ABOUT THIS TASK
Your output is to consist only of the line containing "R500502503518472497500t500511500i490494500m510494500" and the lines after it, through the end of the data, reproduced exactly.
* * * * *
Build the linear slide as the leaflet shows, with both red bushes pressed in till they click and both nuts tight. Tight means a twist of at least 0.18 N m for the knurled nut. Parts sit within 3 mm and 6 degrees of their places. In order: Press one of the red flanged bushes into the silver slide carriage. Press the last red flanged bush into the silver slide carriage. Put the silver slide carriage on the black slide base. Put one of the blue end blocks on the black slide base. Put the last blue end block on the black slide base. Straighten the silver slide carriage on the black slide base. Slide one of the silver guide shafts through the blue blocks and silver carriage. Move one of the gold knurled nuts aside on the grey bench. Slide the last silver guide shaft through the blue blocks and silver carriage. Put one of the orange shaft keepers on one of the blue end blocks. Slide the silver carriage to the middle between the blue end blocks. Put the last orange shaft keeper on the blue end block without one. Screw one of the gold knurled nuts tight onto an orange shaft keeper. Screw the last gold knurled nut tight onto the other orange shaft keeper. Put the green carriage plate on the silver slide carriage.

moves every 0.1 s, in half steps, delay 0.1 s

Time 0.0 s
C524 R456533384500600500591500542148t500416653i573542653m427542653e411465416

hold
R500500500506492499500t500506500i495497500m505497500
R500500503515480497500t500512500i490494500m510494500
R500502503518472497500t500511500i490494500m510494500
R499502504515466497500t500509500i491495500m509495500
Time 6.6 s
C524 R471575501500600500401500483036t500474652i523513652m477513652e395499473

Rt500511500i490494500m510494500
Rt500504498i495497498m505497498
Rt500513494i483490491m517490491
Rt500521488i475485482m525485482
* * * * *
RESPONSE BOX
R500502503518472497500t500511500i490494500m510494500
R499502504515466497500t500509500i491495500m509495500
Time 6.6 s
C524 R471575501500600500401500483036t500474652i523513652m477513652e395499473

Rt500511500i490494500m510494500
Rt500504498i495497498m505497498
Rt500513494i483490491m517490491
Rt500521488i475485482m525485482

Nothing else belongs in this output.